CodeSearch

A hybrid semantic code search engine combining BM25, neural embeddings, and Reciprocal Rank Fusion.

Search page with BM25 / Dense / Hybrid mode toggles, optional TF-IDF query expansion, and six example queries chosen to show where semantic search outperforms keyword matching.

Overview

CodeSearch takes a natural-language query — "function that retries with exponential backoff", "sort list of dictionaries by key" — and returns ranked Python functions from a 13,000-function corpus built from the CodeSearchNet dataset. Three retrieval modes are available: BM25 (lexical), Dense (neural embeddings via DistilRoBERTa), and Hybrid (Reciprocal Rank Fusion combining both). Each result includes a score breakdown showing the contribution from each retriever, and a K-Means cluster panel showing semantically similar functions from the same embedding neighborhood. The app also includes a landing page at / with live evaluation metrics pulled from the API, and a full evaluation dashboard at /eval.

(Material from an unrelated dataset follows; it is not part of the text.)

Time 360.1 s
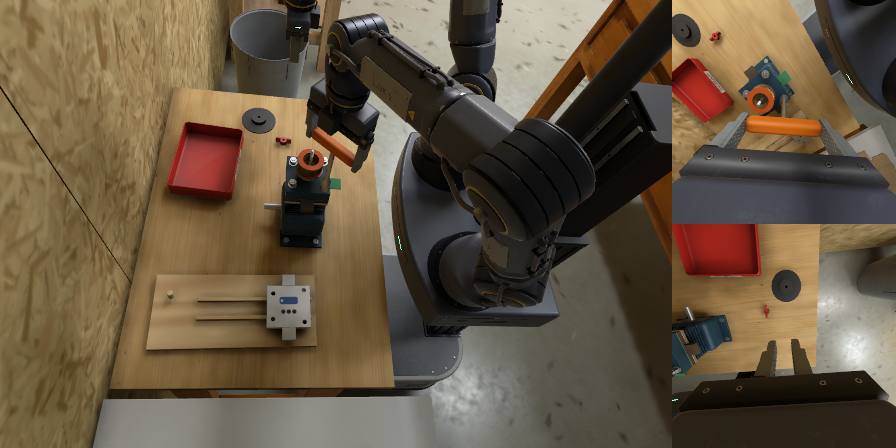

Lexical search fails when the user describes intent rather than naming identifiers — BM25 matches on "exponential" and surfaces a curve-fitting function, not a retry decorator. Dense retrieval solves this but misses exact identifiers that BM25 catches trivially. Hybrid RRF with k=60 combines both ranked lists and, on the CodeSearchNet test split, achieves MRR 0.782 — a 20.5% improvement over BM25 (0.649) and 3.3% over the dense baseline (0.757). The evaluation uses the official held-out test split with no overlap between query text and indexed code.

This was built as a final-year project for the Information Retrieval course at RV College of Engineering, Bengaluru.

Highlights

Hybrid retrieval achieves 0.782 MRR on the CodeSearchNet Python test set — a 20.5% improvement over BM25 and 3.3% over the dense baseline.
11 IR algorithms implemented across the stack, from BM25Okapi and TF-IDF pseudo-relevance feedback to DistilRoBERTa biencoder embeddings, FAISS IndexFlatIP, K-Means (k=50) clustering, and Reciprocal Rank Fusion — each mapped to a source file in the table below.
Per-result score breakdown in the UI: for Hybrid results, shows BM25 rank, Dense rank, and each retriever's RRF contribution computed as 1/(60 + rank).
Built on the official CodeSearchNet test split with manually implemented MRR, NDCG@10, and Recall@10 — no sklearn metric shortcuts, and docstring-leakage in the index was caught and fixed before evaluation.
43.9ms p50 latency for hybrid search over a 13,000-function FAISS index running on CPU.

Key Results

Mode	MRR	NDCG@10	Recall@10	p50 latency	p95 latency
BM25	0.6493	0.6800	0.7760	24.9ms	160.2ms
Dense	0.7574	0.7882	0.8840	13.6ms	38.1ms
Hybrid	0.7823	0.8085	0.8910	43.9ms	176.4ms

Hybrid RRF outperforms both base retrievers on every metric. The +20.5% MRR gain over BM25 and +3.3% over Dense is the headline finding: rank fusion consistently extracts more signal from the combination than either retriever contributes alone.

Demo

Evaluation dashboard at /eval, showing live metrics fetched from eval_results.json via the /eval API endpoint. The radar chart axes are IR metrics (MRR, NDCG@10, Recall@10); polygons are retrieval modes.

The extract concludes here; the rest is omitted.